Narrato con ironia e freschezza, Lola è (secondo le parole di Demy stesso), un "musical senza musica" (per motivi di budget), una raffinata commedia tutta giocata sulle relazioni, spesso mai consumate, tra i protagonisti, sulle dinamiche del desiderio (come nello struggente Le bel indifférent) e sul dolore della solitudine. Il dramma è sempre dietro la porta, ma lì rimane, perché dalla visione di Demy tuttavia emerge la bellezza dell'amore anche nel dolore, poiché "anche l'attesa della felicità ha già in sé un po' di felicità".
Ciò che abbassa il livello di un film innovativo, a parte il confronto obbligato con i coetanei giganti della Nouvelle Vague, è la caratterizzazione dei personaggi, spesso evanescenti e bidimensionali, in un lavoro che si regge in gran parte su questi. Anouk Aimée è ammagliante, ma la sua performance è in parte sacrificata da una caratterizzazione che difficilmente si scosta da quella di una ragazza sbarazzina e sognante che attende il suo amore in un mondo crudele. Mi si può obbiettare che anche i personaggi di Une femme est une femme (1961) sono bidimensionali ed evanescenti, ed è vero: soltanto che gli intenti di Godard e quelli di Demy differiscono. Nel primo abbiamo l'intenzione si svelare il cinema ed i suoi processi, nel secondo il tentativo di dipingere un affresco umano in cui ogni personaggio desidera e cerca qualcuno che può solo sfiorare (anticipando persino un genere tipico del cinema americano degli anni '90, il film corale alla Altman, alla Anderson e, perché no, alla Tarantino).

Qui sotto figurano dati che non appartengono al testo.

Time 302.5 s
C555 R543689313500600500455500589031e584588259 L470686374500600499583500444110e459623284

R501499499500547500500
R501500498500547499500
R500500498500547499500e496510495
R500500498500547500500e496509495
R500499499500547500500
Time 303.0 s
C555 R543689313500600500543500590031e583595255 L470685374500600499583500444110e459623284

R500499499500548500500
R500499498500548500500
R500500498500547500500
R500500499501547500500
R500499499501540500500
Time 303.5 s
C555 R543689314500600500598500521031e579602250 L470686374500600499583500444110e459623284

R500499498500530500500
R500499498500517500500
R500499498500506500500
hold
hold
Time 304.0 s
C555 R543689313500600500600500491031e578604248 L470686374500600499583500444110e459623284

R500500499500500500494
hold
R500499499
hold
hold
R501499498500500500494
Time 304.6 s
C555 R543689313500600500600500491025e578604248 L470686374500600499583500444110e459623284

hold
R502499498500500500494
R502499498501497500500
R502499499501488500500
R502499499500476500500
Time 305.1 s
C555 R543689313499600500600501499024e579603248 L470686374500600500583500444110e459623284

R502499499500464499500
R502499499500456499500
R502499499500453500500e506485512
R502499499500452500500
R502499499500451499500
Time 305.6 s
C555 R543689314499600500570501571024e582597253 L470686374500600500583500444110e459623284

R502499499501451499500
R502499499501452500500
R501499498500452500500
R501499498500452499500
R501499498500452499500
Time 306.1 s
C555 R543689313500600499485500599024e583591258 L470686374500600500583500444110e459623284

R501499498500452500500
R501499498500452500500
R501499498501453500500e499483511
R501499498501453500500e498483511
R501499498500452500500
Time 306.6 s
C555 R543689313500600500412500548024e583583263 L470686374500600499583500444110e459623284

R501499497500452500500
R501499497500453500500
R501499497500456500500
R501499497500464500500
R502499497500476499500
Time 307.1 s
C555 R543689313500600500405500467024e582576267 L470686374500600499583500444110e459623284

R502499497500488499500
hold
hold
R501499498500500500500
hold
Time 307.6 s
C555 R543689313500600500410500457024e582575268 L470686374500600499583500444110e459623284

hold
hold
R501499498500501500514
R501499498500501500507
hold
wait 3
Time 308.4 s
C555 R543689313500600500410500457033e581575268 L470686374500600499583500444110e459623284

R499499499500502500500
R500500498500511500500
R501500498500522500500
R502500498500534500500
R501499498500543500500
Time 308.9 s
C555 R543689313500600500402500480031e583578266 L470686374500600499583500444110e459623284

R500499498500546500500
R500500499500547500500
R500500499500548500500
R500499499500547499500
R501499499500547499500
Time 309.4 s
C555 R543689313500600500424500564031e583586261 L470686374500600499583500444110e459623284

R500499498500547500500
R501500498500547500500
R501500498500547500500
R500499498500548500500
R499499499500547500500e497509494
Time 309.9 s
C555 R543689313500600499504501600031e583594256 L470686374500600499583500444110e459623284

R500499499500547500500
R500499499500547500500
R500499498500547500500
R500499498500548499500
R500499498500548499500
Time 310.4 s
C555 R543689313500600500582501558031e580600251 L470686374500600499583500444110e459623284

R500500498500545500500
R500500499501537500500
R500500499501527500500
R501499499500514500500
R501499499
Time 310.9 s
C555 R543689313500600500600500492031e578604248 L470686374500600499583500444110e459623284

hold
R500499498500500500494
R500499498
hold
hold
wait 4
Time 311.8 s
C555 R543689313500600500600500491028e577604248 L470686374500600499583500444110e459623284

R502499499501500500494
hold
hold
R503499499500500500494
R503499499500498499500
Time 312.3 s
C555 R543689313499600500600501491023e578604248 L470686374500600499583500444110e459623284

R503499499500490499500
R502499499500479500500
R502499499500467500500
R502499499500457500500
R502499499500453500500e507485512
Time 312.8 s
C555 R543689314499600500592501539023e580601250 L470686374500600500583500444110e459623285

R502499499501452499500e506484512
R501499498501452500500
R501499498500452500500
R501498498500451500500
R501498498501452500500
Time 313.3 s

Il film, oltre ad avere due "sequel" dello stesso Demy (Les parapluies de Cherbourg, nel 1964; Model Shop, nel 1969), si fa notare anche per una discreta dose di citazionismo: si fa riferimento ad un certo Poiccard, che faceva rapine e che è stato ucciso (chiaro rimando a Fino all'ultimo respiro), mentre in Une femme est une femme viene rievocato l'universo di Lola nella scena al cabaret. La pellicola è inoltre dedicata a Max Ophuls.